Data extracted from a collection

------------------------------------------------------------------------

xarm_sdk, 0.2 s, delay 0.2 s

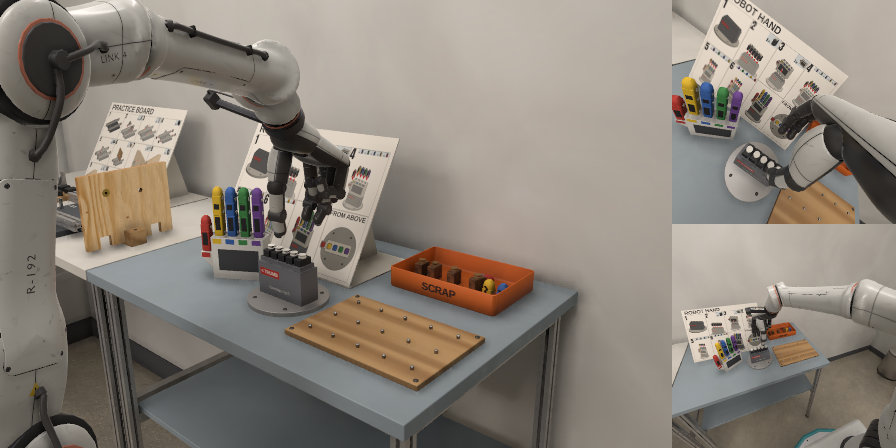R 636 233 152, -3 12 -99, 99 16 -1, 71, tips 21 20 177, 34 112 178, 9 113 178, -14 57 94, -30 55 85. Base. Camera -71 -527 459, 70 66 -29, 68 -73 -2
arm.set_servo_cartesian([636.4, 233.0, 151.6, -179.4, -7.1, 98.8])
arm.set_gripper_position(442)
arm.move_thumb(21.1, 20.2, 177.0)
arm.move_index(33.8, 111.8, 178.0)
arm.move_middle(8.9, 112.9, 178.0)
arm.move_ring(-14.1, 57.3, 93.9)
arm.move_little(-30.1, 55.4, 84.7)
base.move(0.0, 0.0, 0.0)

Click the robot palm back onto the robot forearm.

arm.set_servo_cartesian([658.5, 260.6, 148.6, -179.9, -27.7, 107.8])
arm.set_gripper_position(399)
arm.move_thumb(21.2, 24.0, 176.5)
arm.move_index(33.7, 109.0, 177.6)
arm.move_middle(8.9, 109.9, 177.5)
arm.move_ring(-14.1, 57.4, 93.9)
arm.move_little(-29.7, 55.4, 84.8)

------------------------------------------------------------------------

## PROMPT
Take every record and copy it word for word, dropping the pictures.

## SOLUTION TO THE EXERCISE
xarm_sdk, 0.2 s, delay 0.2 s

R 636 233 152, -3 12 -99, 99 16 -1, 71, tips 21 20 177, 34 112 178, 9 113 178, -14 57 94, -30 55 85. Base. Camera -71 -527 459, 70 66 -29, 68 -73 -2
arm.set_servo_cartesian([636.4, 233.0, 151.6, -179.4, -7.1, 98.8])
arm.set_gripper_position(442)
arm.move_thumb(21.1, 20.2, 177.0)
arm.move_index(33.8, 111.8, 178.0)
arm.move_middle(8.9, 112.9, 178.0)
arm.move_ring(-14.1, 57.3, 93.9)
arm.move_little(-30.1, 55.4, 84.7)
base.move(0.0, 0.0, 0.0)

Click the robot palm back onto the robot forearm.

arm.set_servo_cartesian([658.5, 260.6, 148.6, -179.9, -27.7, 107.8])
arm.set_gripper_position(399)
arm.move_thumb(21.2, 24.0, 176.5)
arm.move_index(33.7, 109.0, 177.6)
arm.move_middle(8.9, 109.9, 177.5)
arm.move_ring(-14.1, 57.4, 93.9)
arm.move_little(-29.7, 55.4, 84.8)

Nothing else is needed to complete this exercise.